What Is Black Salve (Cancema)?
People with cancer will often go to extreme lengths while searching for alternative treatment methods. Some of these treatments are not approved by government agencies and can do more harm than good. Black salve is the generic name of a controversial topical agent sold by some alternative medicine merchants as a removal of skin cancer. So what is black salve (Cancema)?

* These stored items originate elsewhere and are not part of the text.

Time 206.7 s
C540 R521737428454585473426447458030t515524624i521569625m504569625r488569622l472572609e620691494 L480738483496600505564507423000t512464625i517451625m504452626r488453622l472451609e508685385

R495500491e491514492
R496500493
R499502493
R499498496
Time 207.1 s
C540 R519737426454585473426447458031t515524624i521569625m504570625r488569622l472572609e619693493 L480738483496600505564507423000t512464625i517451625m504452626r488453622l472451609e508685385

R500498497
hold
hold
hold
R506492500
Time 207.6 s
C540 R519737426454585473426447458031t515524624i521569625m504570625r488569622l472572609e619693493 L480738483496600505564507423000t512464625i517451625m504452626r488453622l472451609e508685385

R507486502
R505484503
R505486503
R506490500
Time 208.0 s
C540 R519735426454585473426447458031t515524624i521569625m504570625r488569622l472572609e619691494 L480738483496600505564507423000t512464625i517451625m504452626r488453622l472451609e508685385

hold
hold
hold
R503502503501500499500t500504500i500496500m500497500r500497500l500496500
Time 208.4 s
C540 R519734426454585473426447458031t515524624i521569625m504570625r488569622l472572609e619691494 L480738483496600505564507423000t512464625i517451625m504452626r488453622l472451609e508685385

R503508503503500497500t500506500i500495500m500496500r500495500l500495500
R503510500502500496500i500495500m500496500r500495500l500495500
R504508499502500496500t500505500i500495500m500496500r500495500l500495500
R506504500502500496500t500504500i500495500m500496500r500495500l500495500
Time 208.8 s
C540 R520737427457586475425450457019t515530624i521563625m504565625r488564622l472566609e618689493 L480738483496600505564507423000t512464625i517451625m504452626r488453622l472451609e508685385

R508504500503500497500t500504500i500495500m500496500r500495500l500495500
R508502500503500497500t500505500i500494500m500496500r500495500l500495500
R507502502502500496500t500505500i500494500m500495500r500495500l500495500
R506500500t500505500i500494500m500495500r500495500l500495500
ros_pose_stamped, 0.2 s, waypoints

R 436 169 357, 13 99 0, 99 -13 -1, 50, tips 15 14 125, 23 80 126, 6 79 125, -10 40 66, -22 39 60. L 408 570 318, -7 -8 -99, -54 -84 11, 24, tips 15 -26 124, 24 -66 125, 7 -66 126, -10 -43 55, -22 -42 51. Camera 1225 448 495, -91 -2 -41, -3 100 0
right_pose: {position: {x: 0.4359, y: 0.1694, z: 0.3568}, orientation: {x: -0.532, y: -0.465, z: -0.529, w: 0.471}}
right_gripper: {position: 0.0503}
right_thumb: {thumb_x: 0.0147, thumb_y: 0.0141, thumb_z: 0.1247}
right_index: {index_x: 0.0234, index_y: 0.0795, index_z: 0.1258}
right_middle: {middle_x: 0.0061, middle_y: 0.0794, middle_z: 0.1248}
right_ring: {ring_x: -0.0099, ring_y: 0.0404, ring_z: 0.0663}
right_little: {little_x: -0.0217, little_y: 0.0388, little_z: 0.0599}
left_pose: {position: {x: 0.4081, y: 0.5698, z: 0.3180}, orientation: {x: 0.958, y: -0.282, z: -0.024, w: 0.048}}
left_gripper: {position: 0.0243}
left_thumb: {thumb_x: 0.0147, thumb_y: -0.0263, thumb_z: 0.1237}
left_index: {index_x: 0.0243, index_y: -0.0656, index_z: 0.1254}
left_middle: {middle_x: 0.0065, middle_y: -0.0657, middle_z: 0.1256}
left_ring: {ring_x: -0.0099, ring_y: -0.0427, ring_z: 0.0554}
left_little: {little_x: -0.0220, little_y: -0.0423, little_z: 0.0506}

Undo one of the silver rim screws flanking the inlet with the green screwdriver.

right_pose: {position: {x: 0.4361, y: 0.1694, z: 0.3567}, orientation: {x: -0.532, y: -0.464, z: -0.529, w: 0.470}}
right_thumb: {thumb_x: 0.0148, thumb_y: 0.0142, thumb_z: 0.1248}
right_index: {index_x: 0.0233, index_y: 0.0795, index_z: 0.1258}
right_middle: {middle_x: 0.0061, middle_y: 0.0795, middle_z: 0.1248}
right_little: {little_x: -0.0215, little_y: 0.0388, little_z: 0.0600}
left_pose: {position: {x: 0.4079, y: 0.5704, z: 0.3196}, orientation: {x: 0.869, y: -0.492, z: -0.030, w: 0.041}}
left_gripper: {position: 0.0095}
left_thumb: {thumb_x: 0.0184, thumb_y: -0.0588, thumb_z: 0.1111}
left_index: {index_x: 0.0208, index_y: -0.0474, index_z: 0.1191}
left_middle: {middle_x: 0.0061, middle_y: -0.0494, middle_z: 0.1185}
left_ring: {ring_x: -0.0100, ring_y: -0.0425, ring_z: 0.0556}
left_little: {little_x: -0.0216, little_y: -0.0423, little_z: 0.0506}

Escharotics are substances that destroy skin tissue. They leave behind dead tissue and form a black scar on the skin's surface called an eschar. An eschar is not the same as a scab. A scab consists of cells and body fluids, including dried blood. Eschars are made up of dead tissue.
Eschars typically form as a result of fungal infections, ulcers, necrotizing spider bites, and burn injuries. Sometimes an eschar sloughs off without intervention. In some cases, a physician must surgically remove an eschar to avoid infection. Escharotics were widely used to treat patients with skin lesions during the early 20th century. Modern medicine uses methods that are more effective and far safer.
Black salve is an escharotic that often contains zinc chloride and herbs of chaparral, bloodroot, galangal, graviola, and sometimes burdock.. The ammonium salt content of bloodroot, called sanguinarine, kills living tissue.
Cancema is the brand name for a particular salve. Most western countries strictly regulate the sales of escharotics making unauthorized sales illegal. The manufacture of these topical agents is unregulated, so purity and strength are unverified. Use of these products can damage healthy skin and lead to severe scarring & disfigurement if used incorrectly.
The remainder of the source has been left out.